Policy Implementations and Recommendations

This academic research found that inflation affects Nigerian SMEs. Nigeria should create and execute laws, rules, and policies that relate institutional development to entrepreneurial growth and survival. SME owners should also benefit from the Nigerian government’s business climate. This will increase their survival rate. Thirdly, the government should invest in extensive infrastructure improvements. Such initiatives should prioritize electricity production, distribution, security, and transport. All these techniques will boost Nigeria’s economy.

Regarding the study’s results and policy implementation, the researcher makes the following recommendations:

  1. To boost manufacturing, the Nigerian government should expand support for SMEs via its agencies.
  2. The government should plan an inflation reduction. Protecting small and medium-scale enterprises in the nation by tightening import restrictions and giving them tax breaks in their first 5 to 10 years may accomplish this.
  3. The government, particularly the monetary authorities, should lower interest rates to single digits to encourage small businesses to borrow from banks and boost the economy.
  4. Government agencies, organized civil society, and Nigerians should buy “Made in Nigerian Goods” to support SMEs and strengthen the currency.
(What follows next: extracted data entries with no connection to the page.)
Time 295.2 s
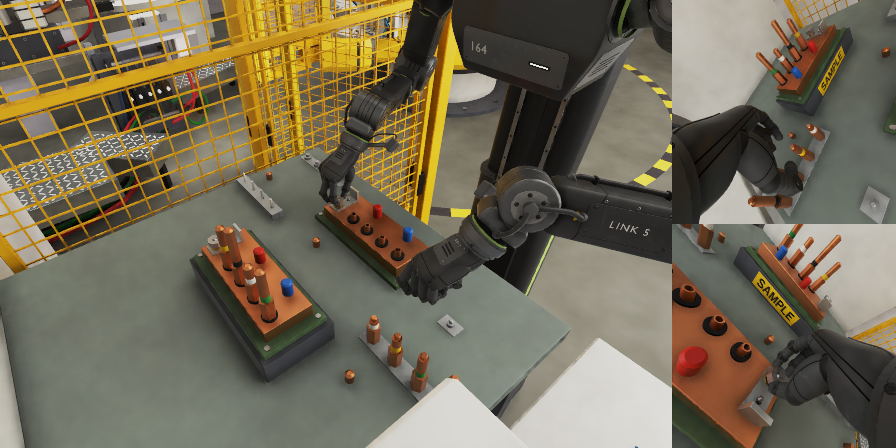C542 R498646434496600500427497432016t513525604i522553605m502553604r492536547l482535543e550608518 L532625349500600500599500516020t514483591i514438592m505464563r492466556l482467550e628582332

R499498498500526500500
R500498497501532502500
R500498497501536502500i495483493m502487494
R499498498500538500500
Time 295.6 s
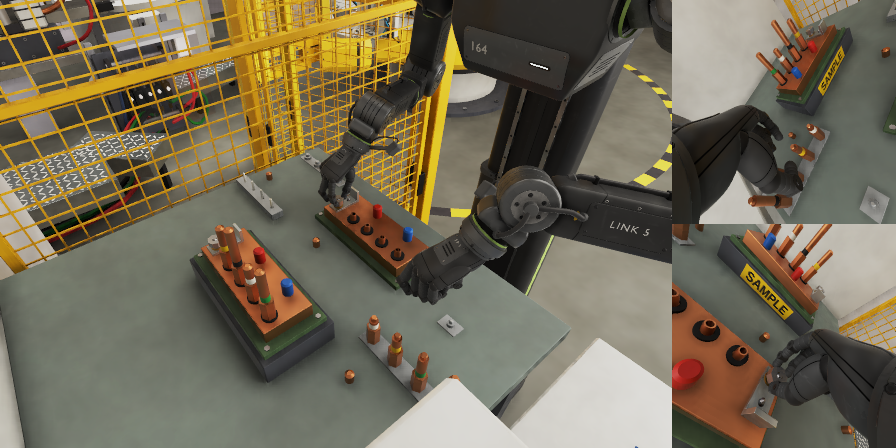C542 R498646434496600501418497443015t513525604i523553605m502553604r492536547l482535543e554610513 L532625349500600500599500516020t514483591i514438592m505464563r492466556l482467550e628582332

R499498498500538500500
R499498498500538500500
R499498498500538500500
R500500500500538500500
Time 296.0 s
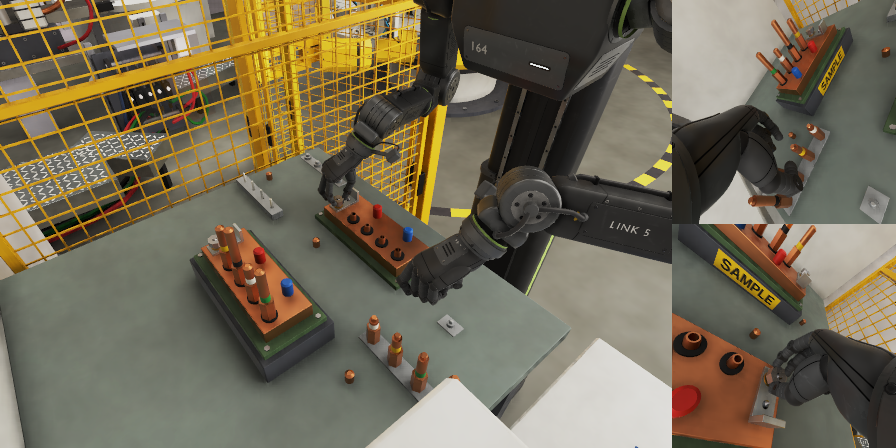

Based on the study’s observations and issues, the following suggestions were made: To effectively implement monetary policy measures in the Nigerian economy, the Central Bank of Nigeria should have complete authority. Central banks in emerging economies, which are always susceptible to political intervention and politics, should have complete autonomy. Commercial banks and other financial intermediaries have violated prudential guidelines, but the Central Bank of Nigeria and other financial authorities can persuade them to follow credit regulations. Any violation of the rules should be penalized to dissuade others. For the financial system to work efficiently using monetary and capital market strategies, the policy should be carefully organized to achieve optimal adherence. Every development policy needs good implementation to succeed. Insufficient implementation of monetary policy procedures will not produce the intended results. Global history shows that monetary policy must be random to build the correct macroeconomic framework; therefore, the Central Bank’s monetary policy relies heavily on fiscal policy. However, these two phenomena must be stated for successful effects. As a result, monetary authorities require competent and wise administration of monetary policy tools.

Suggestions for further studies

Thus, further research is needed on how monetary policy affects Nigerian SMEs and how SMEs might boost GDP by utilizing factors not addressed in this paper.